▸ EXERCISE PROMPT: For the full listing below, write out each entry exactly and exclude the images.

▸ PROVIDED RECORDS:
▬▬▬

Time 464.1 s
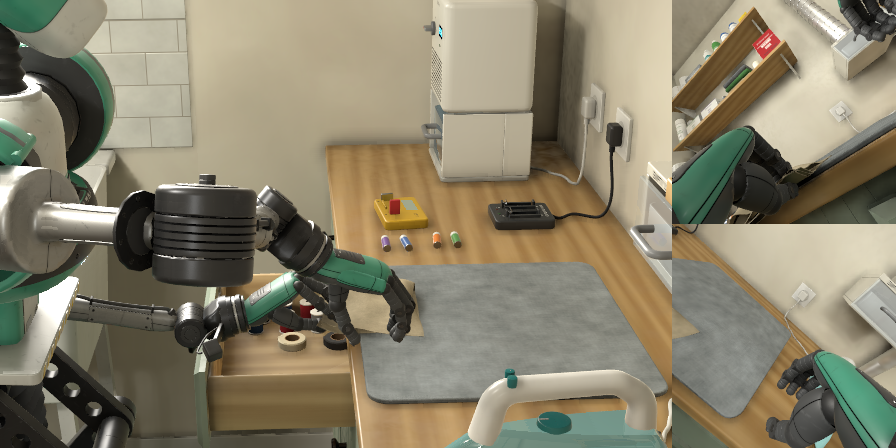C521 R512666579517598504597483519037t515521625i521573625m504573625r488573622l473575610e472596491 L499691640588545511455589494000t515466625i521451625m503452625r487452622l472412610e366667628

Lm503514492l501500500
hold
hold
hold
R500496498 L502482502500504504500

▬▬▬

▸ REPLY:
Time 464.1 s
C521 R512666579517598504597483519037t515521625i521573625m504573625r488573622l473575610e472596491 L499691640588545511455589494000t515466625i521451625m503452625r487452622l472412610e366667628

Lm503514492l501500500
hold
hold
hold
R500496498 L502482502500504504500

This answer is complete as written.